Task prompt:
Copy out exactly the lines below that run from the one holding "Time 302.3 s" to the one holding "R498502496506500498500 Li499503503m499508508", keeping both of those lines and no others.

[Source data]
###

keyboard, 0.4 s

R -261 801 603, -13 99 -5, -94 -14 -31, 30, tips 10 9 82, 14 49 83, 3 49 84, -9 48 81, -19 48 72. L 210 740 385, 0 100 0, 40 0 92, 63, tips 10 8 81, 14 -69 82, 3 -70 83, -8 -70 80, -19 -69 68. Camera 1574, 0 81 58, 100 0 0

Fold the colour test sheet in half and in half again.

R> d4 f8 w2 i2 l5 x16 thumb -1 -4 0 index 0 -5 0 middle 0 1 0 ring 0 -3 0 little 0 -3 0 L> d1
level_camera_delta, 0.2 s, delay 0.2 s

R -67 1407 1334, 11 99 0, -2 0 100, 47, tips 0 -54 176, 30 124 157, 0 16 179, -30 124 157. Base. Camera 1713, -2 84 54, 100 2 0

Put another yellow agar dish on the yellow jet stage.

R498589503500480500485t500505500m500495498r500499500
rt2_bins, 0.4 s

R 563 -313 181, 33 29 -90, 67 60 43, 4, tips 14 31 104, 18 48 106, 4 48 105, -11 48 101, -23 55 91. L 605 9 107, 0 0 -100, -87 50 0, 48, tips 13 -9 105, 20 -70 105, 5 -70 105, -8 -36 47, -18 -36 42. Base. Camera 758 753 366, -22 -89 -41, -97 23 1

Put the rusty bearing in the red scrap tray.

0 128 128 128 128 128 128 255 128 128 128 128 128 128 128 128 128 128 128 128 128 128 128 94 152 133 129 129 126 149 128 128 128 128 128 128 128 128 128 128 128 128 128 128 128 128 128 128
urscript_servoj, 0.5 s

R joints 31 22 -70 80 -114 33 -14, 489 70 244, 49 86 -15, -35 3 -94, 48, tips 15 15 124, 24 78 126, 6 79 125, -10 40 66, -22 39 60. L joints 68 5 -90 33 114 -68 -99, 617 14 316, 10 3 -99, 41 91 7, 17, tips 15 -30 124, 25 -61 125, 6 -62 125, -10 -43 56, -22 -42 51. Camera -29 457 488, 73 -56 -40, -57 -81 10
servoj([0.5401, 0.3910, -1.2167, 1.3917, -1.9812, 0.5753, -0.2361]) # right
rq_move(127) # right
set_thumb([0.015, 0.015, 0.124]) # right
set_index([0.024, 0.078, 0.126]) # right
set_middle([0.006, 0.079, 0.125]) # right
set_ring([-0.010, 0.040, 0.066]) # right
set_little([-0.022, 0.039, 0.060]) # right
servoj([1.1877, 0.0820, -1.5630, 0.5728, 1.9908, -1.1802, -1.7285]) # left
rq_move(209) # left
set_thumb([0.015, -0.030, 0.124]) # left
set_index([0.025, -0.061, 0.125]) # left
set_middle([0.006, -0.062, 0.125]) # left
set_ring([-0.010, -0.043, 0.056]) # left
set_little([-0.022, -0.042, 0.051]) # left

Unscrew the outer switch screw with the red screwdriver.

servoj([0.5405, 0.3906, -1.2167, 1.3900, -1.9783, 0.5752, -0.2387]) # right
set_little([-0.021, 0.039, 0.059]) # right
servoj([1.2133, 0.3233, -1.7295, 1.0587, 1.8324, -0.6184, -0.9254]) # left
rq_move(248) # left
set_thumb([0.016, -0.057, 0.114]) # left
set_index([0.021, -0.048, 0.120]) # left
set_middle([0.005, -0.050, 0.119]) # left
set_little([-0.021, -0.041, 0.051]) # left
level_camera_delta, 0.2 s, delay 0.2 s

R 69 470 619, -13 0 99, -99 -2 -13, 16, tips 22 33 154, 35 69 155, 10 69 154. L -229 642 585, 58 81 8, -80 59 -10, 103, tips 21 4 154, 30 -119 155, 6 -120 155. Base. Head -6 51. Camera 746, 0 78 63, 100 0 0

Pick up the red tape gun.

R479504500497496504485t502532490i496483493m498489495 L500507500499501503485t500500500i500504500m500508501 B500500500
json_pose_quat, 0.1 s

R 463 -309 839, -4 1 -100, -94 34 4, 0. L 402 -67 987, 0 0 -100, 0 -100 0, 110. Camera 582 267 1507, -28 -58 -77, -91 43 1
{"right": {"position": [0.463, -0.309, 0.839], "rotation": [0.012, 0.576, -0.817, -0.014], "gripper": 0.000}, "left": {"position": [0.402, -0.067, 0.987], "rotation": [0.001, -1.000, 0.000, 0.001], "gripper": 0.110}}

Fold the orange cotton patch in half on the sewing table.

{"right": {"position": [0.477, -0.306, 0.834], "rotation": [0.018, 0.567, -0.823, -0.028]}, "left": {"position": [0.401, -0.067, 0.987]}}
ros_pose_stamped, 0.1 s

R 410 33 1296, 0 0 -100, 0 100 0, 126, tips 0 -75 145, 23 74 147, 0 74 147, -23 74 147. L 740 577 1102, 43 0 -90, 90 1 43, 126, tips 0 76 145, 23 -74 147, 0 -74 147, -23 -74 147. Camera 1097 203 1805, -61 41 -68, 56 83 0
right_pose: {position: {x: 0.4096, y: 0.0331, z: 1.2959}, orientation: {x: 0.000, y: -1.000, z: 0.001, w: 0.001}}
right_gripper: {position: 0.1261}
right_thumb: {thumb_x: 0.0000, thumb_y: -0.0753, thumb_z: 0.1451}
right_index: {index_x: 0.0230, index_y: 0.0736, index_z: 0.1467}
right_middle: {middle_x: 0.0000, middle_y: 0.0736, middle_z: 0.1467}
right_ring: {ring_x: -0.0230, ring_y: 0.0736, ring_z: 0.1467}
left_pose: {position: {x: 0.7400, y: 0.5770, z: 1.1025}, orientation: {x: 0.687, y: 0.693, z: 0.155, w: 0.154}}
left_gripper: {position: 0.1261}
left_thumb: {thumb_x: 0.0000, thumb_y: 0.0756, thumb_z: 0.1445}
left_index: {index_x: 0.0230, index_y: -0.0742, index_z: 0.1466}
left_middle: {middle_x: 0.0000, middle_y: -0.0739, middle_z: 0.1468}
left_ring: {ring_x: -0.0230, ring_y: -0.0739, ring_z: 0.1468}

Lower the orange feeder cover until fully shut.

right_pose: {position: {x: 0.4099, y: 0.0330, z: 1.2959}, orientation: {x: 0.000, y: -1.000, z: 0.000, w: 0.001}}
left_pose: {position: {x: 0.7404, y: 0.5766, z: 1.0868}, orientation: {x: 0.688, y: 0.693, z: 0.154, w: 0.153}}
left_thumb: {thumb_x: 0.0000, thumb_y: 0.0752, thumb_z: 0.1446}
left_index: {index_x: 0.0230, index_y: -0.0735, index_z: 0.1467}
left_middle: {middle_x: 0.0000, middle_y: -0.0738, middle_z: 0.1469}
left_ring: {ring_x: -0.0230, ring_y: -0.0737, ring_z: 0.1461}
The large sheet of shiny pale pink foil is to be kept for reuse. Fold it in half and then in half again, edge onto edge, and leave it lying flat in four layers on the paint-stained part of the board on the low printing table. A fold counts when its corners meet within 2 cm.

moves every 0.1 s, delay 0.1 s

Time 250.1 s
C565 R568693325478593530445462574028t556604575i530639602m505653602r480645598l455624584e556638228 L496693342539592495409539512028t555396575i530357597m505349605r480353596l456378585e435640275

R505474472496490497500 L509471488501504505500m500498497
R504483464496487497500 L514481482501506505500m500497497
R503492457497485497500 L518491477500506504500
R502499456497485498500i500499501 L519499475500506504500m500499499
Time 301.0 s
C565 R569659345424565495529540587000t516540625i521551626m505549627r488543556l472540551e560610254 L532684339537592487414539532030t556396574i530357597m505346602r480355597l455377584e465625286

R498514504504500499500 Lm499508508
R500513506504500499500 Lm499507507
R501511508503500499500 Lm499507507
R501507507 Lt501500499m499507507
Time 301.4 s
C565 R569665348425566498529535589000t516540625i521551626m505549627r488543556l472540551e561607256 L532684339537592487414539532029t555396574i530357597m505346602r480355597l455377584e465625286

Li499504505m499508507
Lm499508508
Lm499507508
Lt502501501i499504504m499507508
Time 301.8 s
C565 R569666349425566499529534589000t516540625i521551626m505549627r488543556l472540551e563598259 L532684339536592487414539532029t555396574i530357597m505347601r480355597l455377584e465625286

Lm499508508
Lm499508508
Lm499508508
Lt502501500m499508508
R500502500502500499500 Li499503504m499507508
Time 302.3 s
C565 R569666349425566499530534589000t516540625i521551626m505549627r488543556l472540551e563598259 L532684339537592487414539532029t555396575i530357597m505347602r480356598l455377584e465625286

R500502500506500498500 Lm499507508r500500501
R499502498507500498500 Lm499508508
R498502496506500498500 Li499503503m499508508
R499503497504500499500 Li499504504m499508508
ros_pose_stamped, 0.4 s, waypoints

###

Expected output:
Time 302.3 s
C565 R569666349425566499530534589000t516540625i521551626m505549627r488543556l472540551e563598259 L532684339537592487414539532029t555396575i530357597m505347602r480356598l455377584e465625286

R500502500506500498500 Lm499507508r500500501
R499502498507500498500 Lm499508508
R498502496506500498500 Li499503503m499508508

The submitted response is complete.